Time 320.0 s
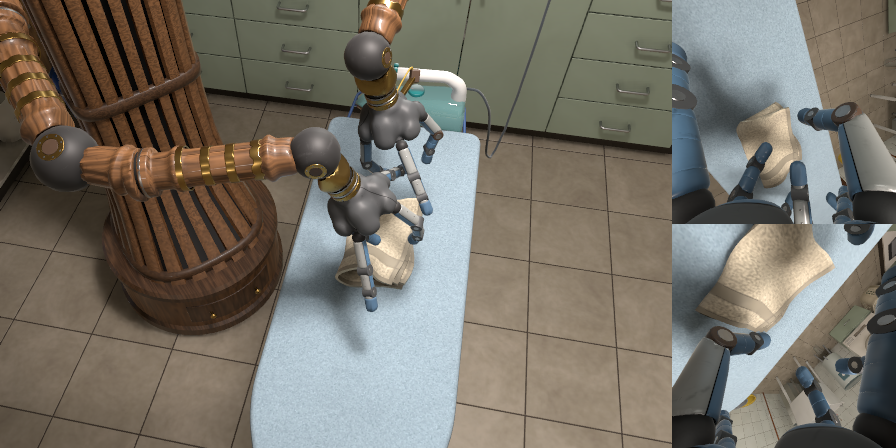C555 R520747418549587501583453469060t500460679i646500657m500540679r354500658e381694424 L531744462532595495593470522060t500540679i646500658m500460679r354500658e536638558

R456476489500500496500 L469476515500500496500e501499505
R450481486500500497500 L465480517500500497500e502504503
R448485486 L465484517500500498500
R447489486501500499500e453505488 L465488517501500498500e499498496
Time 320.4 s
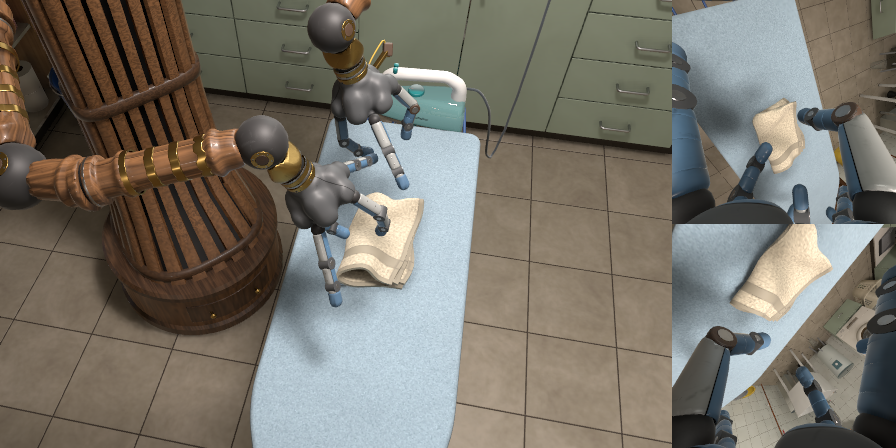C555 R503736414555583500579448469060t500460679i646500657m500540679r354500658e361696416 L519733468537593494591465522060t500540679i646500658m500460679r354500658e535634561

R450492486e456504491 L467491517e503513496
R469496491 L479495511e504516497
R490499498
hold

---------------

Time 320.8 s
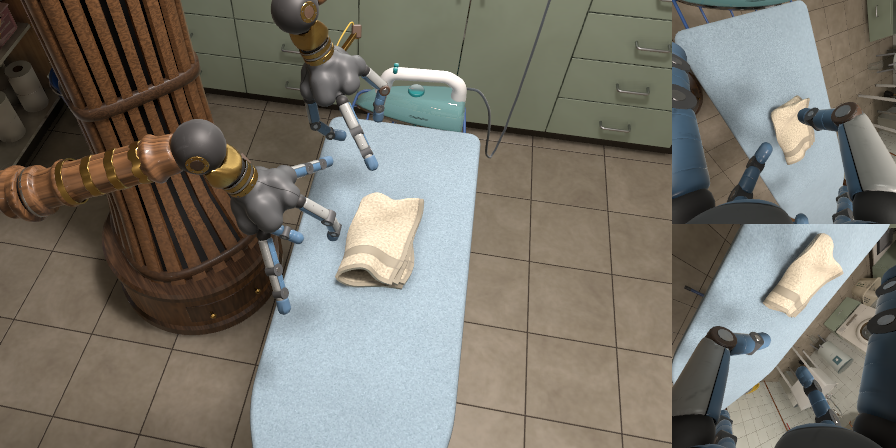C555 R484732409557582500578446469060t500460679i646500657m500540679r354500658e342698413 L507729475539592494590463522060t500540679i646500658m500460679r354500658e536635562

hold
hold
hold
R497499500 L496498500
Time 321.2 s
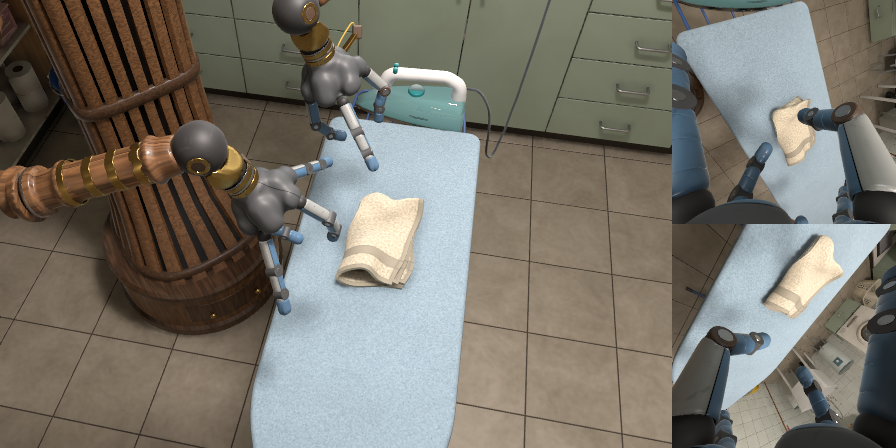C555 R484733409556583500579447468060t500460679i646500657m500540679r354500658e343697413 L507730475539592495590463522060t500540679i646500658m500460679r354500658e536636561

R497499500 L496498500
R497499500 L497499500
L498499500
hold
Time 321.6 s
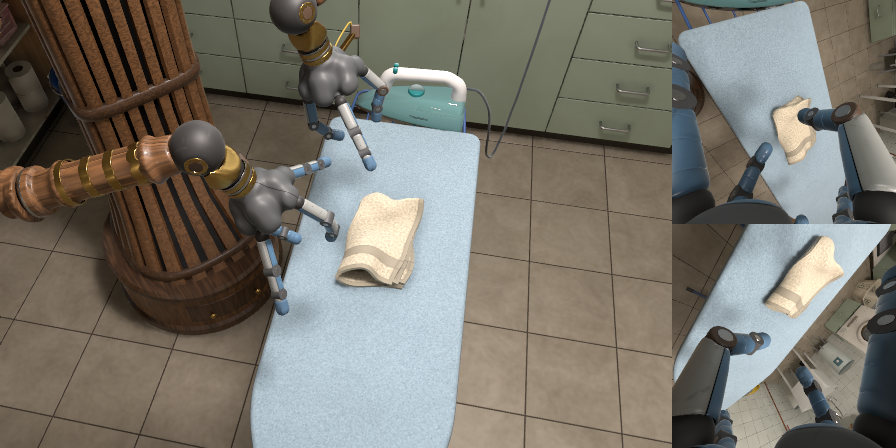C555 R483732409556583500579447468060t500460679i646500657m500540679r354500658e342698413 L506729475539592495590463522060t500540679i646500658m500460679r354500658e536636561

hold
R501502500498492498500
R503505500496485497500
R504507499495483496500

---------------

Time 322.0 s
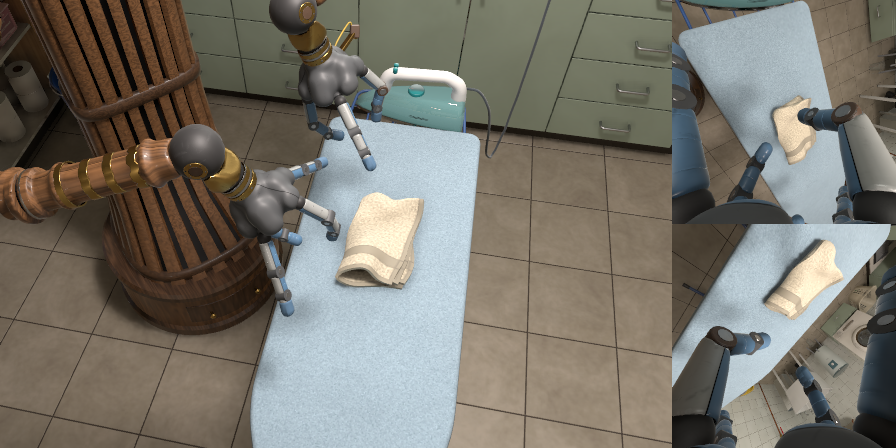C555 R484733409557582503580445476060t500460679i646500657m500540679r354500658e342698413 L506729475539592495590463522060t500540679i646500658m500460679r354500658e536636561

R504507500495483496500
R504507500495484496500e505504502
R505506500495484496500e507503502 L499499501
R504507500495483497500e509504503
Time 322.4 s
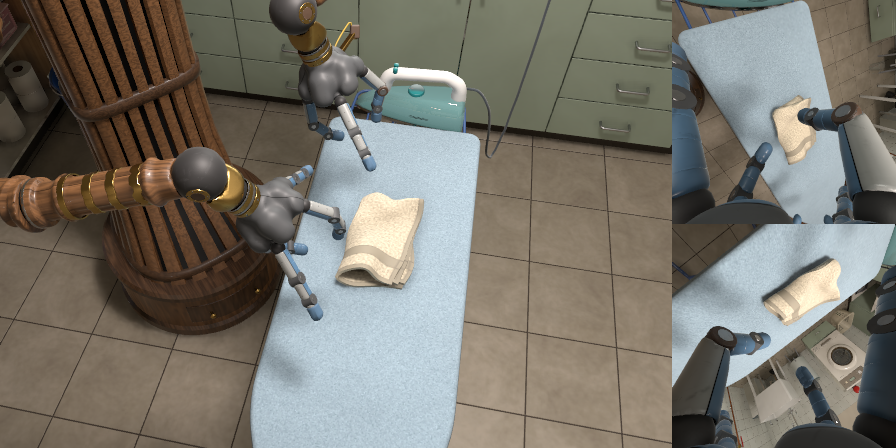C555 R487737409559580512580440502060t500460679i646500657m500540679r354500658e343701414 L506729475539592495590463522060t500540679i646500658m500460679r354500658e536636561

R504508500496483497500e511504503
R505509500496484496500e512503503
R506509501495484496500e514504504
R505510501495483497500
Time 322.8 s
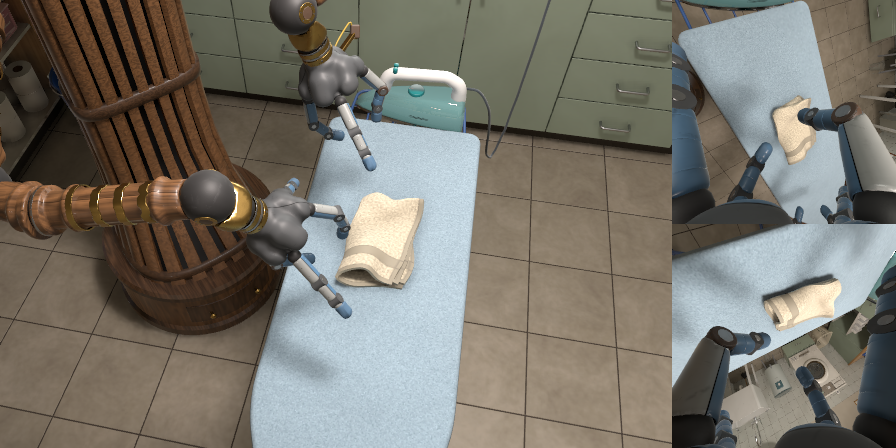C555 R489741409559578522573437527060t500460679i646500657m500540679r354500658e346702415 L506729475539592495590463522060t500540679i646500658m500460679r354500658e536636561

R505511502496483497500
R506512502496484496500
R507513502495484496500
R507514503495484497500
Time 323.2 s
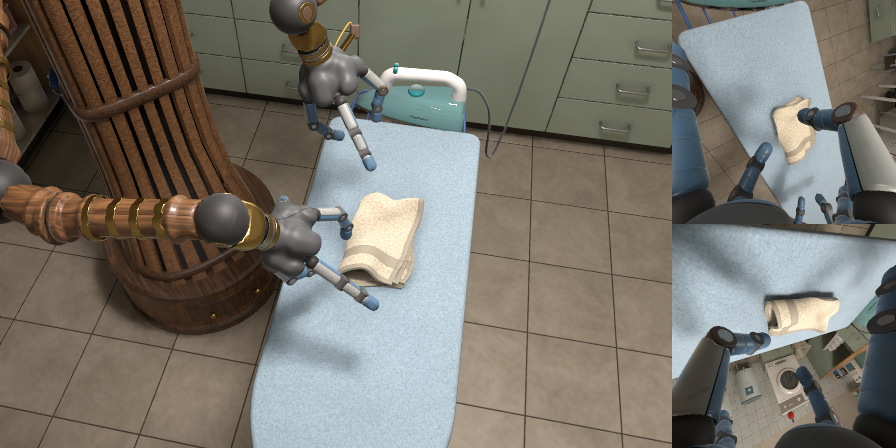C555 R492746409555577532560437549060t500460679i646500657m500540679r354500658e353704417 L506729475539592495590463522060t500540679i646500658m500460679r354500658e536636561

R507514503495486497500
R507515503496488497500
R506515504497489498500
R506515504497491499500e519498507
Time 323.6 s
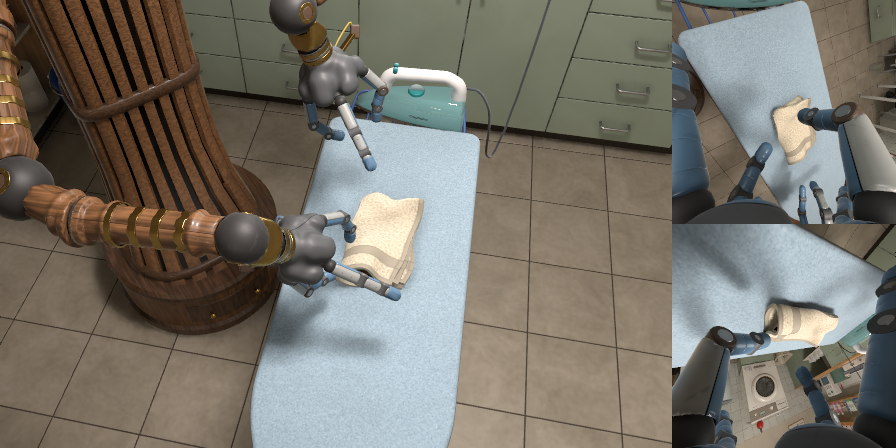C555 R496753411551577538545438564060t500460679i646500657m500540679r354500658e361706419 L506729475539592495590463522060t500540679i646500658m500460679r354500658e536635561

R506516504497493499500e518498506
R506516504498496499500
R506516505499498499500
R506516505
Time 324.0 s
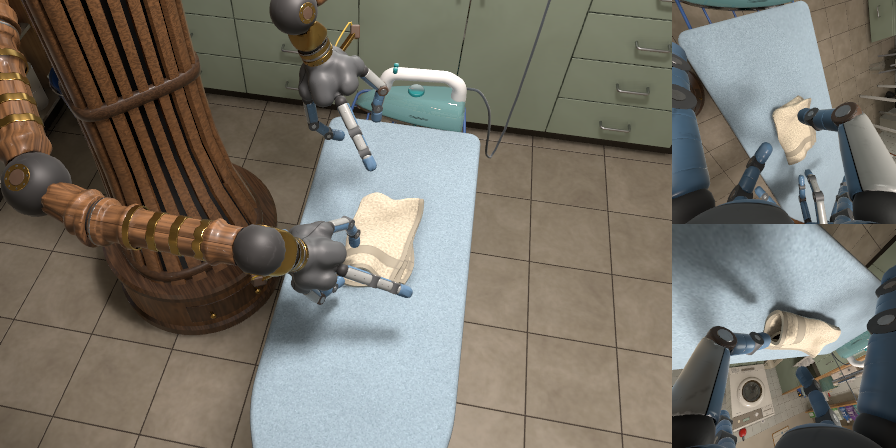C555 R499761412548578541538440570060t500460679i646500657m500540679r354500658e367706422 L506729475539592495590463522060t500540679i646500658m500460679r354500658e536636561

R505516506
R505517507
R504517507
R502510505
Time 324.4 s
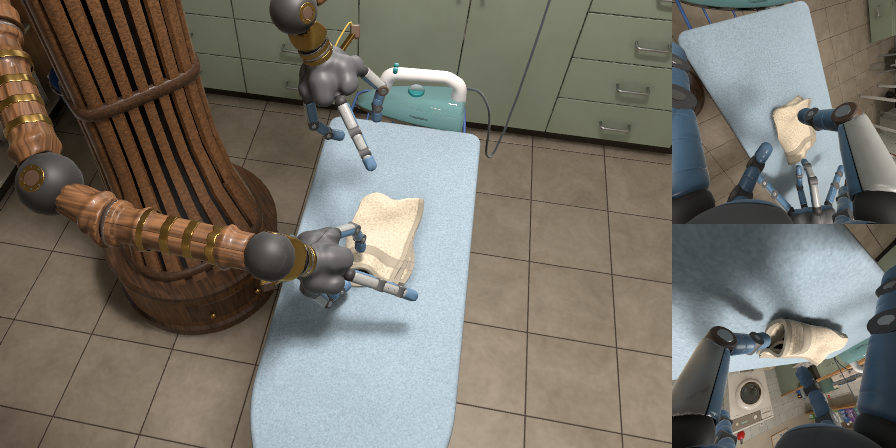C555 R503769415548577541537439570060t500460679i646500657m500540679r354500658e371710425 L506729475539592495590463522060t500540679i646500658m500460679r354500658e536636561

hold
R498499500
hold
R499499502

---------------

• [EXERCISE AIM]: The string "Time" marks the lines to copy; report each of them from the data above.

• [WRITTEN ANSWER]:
Time 320.0 s
Time 320.4 s
Time 320.8 s
Time 321.2 s
Time 321.6 s
Time 322.0 s
Time 322.4 s
Time 322.8 s
Time 323.2 s
Time 323.6 s
Time 324.0 s
Time 324.4 s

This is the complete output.